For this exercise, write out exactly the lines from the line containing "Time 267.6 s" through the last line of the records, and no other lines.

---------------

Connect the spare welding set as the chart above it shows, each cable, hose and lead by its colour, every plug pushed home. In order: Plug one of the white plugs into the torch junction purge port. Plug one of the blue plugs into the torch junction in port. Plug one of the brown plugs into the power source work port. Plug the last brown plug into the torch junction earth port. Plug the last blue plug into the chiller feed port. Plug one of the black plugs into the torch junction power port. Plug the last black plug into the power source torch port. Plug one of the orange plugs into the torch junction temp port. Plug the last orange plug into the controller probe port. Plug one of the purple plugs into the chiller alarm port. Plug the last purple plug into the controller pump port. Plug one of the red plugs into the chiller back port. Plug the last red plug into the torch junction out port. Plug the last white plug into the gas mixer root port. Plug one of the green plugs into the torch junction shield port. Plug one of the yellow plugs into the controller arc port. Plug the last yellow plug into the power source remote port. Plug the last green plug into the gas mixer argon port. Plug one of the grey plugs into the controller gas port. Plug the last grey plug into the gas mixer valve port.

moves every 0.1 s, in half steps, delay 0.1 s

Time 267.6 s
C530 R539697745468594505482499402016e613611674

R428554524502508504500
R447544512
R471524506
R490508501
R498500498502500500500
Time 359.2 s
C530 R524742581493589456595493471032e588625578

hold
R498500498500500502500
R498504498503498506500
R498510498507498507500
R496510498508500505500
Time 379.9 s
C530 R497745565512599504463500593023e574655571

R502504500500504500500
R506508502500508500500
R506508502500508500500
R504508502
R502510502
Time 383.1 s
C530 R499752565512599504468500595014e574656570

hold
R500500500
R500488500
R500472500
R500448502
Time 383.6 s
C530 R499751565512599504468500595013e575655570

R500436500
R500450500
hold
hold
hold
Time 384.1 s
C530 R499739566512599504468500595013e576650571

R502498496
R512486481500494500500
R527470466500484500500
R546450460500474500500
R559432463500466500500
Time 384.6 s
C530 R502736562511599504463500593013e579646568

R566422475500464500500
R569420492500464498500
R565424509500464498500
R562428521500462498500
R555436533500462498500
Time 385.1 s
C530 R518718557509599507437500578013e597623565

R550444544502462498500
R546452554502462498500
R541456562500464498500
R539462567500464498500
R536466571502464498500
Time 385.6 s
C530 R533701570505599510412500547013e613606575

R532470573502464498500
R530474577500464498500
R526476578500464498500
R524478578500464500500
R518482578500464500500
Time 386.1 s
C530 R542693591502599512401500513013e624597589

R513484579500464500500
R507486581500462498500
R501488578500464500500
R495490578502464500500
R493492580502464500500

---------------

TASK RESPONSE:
Time 267.6 s
C530 R539697745468594505482499402016e613611674

R428554524502508504500
R447544512
R471524506
R490508501
R498500498502500500500
Time 359.2 s
C530 R524742581493589456595493471032e588625578

hold
R498500498500500502500
R498504498503498506500
R498510498507498507500
R496510498508500505500
Time 379.9 s
C530 R497745565512599504463500593023e574655571

R502504500500504500500
R506508502500508500500
R506508502500508500500
R504508502
R502510502
Time 383.1 s
C530 R499752565512599504468500595014e574656570

hold
R500500500
R500488500
R500472500
R500448502
Time 383.6 s
C530 R499751565512599504468500595013e575655570

R500436500
R500450500
hold
hold
hold
Time 384.1 s
C530 R499739566512599504468500595013e576650571

R502498496
R512486481500494500500
R527470466500484500500
R546450460500474500500
R559432463500466500500
Time 384.6 s
C530 R502736562511599504463500593013e579646568

R566422475500464500500
R569420492500464498500
R565424509500464498500
R562428521500462498500
R555436533500462498500
Time 385.1 s
C530 R518718557509599507437500578013e597623565

R550444544502462498500
R546452554502462498500
R541456562500464498500
R539462567500464498500
R536466571502464498500
Time 385.6 s
C530 R533701570505599510412500547013e613606575

R532470573502464498500
R530474577500464498500
R526476578500464498500
R524478578500464500500
R518482578500464500500
Time 386.1 s
C530 R542693591502599512401500513013e624597589

R513484579500464500500
R507486581500462498500
R501488578500464500500
R495490578502464500500
R493492580502464500500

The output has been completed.